EDIT: After being marked as duplicate, I would like to stress on the fact that in this question I was looking for an efficient method of exploding multiple columns. Therefore the approved answer is able to explode an arbitrary number of columns on very large datasets efficiently. Something that the answers to the other question failed to do (and that was the reason I asked this question after testing those solutions).
pandas >= 0.25
Assuming all columns have the same number of lists, you can call Series.explode on each column.
df.set_index(['A']).apply(pd.Series.explode).reset_index()
A B C D E
0 x1 v1 c1 d1 e1
1 x1 v2 c2 d2 e2
2 x2 v3 c3 d3 e3
3 x2 v4 c4 d4 e4
4 x3 v5 c5 d5 e5
5 x3 v6 c6 d6 e6
6 x4 v7 c7 d7 e7
7 x4 v8 c8 d8 e8
The idea is to set as the index all columns that must NOT be exploded first, then reset the index after.
It's also faster.
%timeit df.set_index(['A']).apply(pd.Series.explode).reset_index()
%%timeit
(df.set_index('A')
.apply(lambda x: x.apply(pd.Series).stack())
.reset_index()
.drop('level_1', 1))
2.22 ms ± 98.6 µs per loop (mean ± std. dev. of 7 runs, 100 loops each)
9.14 ms ± 329 µs per loop (mean ± std. dev. of 7 runs, 100 loops each)
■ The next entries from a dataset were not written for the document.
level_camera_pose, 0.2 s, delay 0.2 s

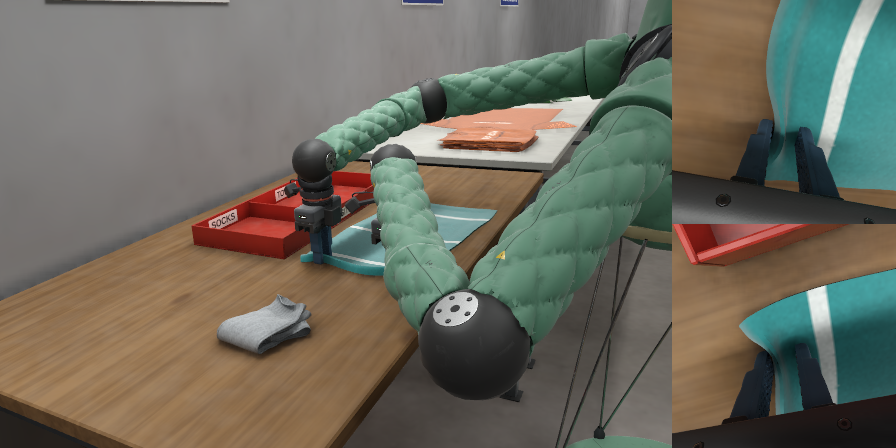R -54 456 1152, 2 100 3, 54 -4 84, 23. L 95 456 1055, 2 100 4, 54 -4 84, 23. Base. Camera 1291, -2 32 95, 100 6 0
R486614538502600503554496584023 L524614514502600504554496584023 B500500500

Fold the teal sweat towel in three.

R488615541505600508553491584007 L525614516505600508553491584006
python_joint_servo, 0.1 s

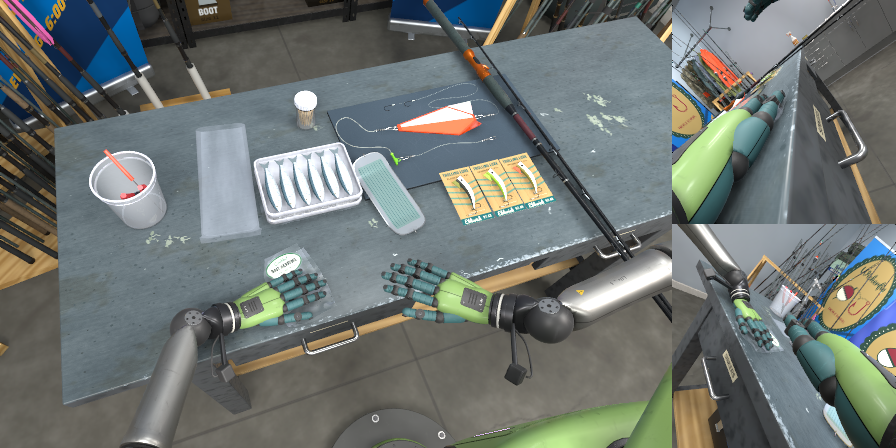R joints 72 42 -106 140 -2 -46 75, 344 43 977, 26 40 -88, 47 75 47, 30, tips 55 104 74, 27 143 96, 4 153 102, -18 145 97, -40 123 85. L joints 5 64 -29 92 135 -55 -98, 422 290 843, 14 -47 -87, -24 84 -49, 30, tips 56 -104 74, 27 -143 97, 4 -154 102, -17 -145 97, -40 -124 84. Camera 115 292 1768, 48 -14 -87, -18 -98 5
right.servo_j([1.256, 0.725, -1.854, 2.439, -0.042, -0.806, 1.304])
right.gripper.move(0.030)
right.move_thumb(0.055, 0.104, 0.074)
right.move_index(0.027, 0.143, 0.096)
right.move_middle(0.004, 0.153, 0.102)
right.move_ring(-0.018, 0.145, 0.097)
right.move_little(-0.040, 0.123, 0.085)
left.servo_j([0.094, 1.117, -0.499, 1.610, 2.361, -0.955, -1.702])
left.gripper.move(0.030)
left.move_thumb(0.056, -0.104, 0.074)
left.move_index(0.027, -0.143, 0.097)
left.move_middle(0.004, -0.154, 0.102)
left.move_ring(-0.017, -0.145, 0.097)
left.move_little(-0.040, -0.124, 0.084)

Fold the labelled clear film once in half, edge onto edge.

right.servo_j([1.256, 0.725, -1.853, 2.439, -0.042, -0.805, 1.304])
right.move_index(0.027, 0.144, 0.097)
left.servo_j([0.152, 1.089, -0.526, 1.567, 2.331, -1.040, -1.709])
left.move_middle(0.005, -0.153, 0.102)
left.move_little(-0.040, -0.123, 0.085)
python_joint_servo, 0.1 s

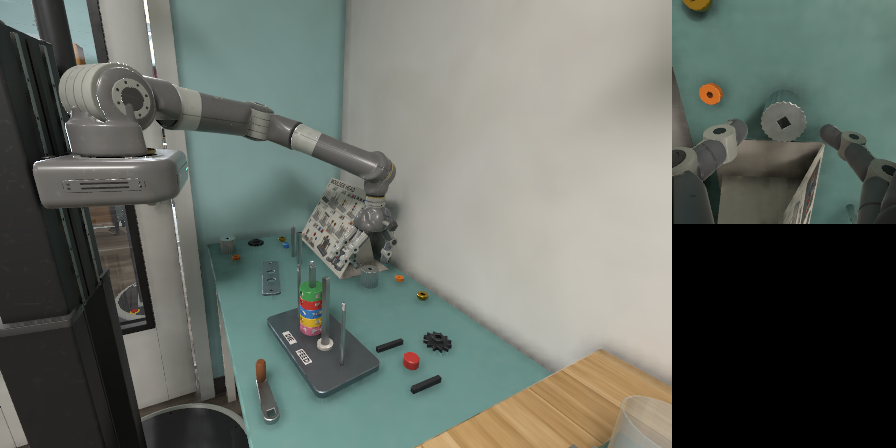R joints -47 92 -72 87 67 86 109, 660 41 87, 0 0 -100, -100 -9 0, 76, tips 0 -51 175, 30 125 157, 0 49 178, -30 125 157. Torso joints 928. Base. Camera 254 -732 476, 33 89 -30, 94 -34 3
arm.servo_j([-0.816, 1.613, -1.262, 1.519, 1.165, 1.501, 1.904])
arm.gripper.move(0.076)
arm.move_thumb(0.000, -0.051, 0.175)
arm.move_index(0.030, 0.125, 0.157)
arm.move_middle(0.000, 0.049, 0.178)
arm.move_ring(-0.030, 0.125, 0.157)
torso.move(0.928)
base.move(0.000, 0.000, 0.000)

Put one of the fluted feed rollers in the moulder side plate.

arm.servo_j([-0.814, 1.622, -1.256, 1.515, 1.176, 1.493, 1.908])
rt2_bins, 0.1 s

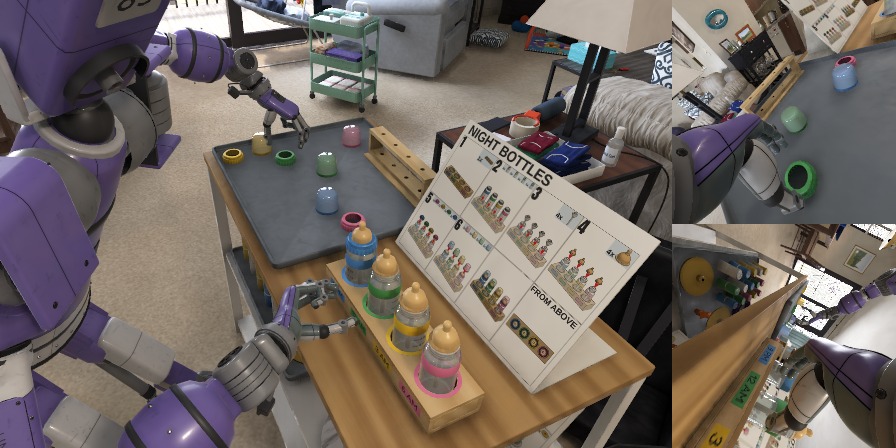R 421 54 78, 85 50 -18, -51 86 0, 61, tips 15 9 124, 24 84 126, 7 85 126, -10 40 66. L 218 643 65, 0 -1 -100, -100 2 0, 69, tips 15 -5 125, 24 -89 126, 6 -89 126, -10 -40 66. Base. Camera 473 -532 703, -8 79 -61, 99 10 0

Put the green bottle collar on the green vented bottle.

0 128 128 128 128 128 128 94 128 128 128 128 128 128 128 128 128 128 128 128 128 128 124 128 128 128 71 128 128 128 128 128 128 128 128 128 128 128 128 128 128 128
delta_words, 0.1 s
Use set_index on A and on remaining columns apply and stack the values. All of this condensed into a single liner.
In [1253]: (df.set_index('A')
.apply(lambda x: x.apply(pd.Series).stack())
.reset_index()
.drop('level_1', 1))
Out[1253]:
A B C D E
0 x1 v1 c1 d1 e1
1 x1 v2 c2 d2 e2
2 x2 v3 c3 d3 e3
3 x2 v4 c4 d4 e4
4 x3 v5 c5 d5 e5
5 x3 v6 c6 d6 e6
6 x4 v7 c7 d7 e7
7 x4 v8 c8 d8 e8
def explode(df, lst_cols, fill_value=''):
# make sure `lst_cols` is a list
if lst_cols and not isinstance(lst_cols, list):
lst_cols = [lst_cols]
# all columns except `lst_cols`
idx_cols = df.columns.difference(lst_cols)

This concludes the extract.